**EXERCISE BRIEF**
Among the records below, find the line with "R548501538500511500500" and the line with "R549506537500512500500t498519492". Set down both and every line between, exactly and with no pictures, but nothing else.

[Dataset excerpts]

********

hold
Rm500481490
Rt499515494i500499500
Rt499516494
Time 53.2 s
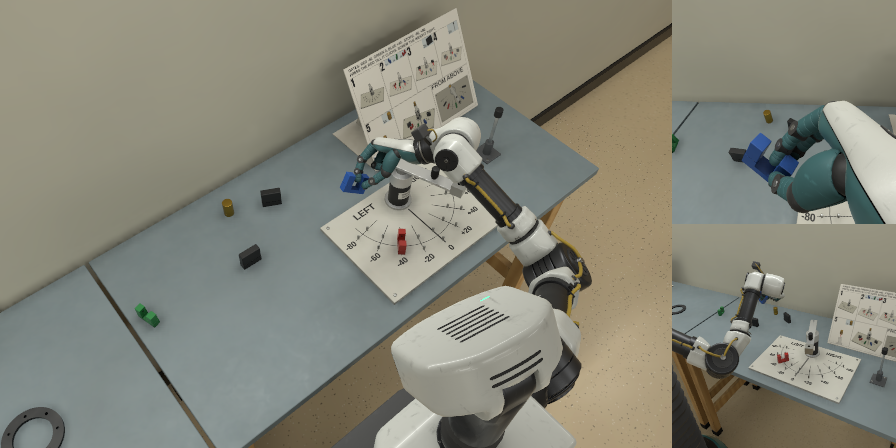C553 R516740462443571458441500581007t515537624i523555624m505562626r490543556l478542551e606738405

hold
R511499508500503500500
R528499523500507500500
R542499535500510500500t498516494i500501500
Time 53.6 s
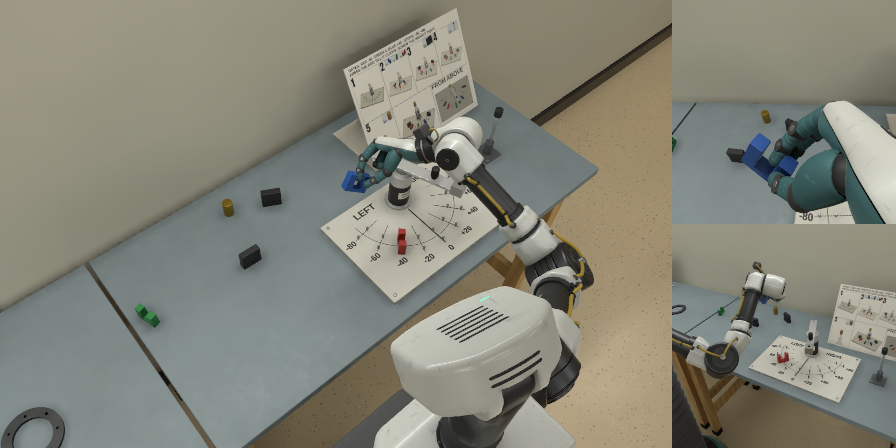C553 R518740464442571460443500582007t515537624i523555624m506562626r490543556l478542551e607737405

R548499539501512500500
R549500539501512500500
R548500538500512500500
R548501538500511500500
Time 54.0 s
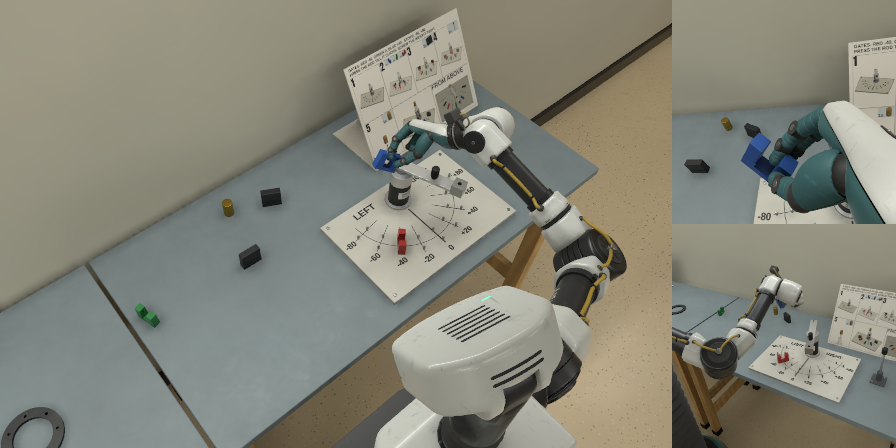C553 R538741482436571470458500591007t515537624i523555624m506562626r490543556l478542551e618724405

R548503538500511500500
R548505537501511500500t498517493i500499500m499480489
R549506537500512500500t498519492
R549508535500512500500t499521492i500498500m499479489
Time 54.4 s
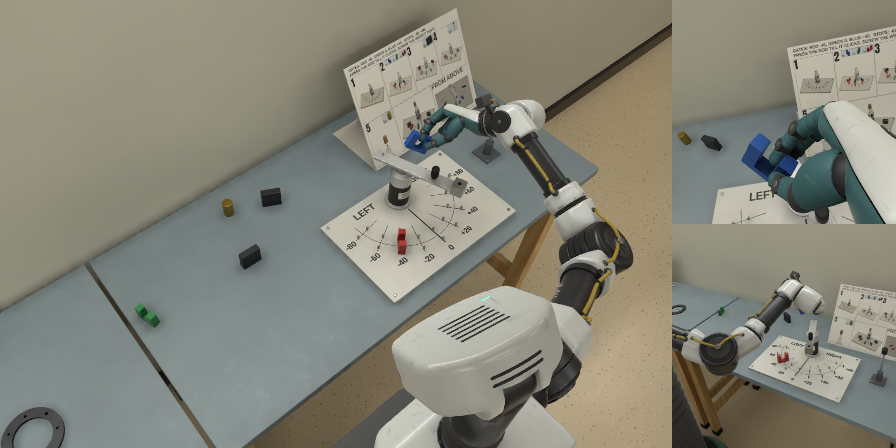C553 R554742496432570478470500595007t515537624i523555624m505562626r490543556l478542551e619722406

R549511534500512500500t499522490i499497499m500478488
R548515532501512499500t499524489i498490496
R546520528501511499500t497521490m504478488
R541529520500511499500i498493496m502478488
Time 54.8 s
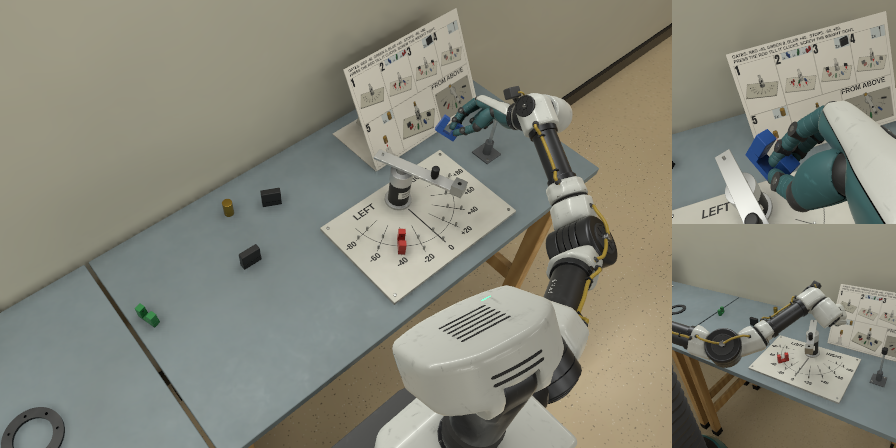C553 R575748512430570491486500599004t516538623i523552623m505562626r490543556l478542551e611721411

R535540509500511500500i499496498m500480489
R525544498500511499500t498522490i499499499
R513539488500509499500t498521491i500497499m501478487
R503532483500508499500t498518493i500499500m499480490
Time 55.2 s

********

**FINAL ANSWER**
R548501538500511500500
Time 54.0 s
C553 R538741482436571470458500591007t515537624i523555624m506562626r490543556l478542551e618724405

R548503538500511500500
R548505537501511500500t498517493i500499500m499480489
R549506537500512500500t498519492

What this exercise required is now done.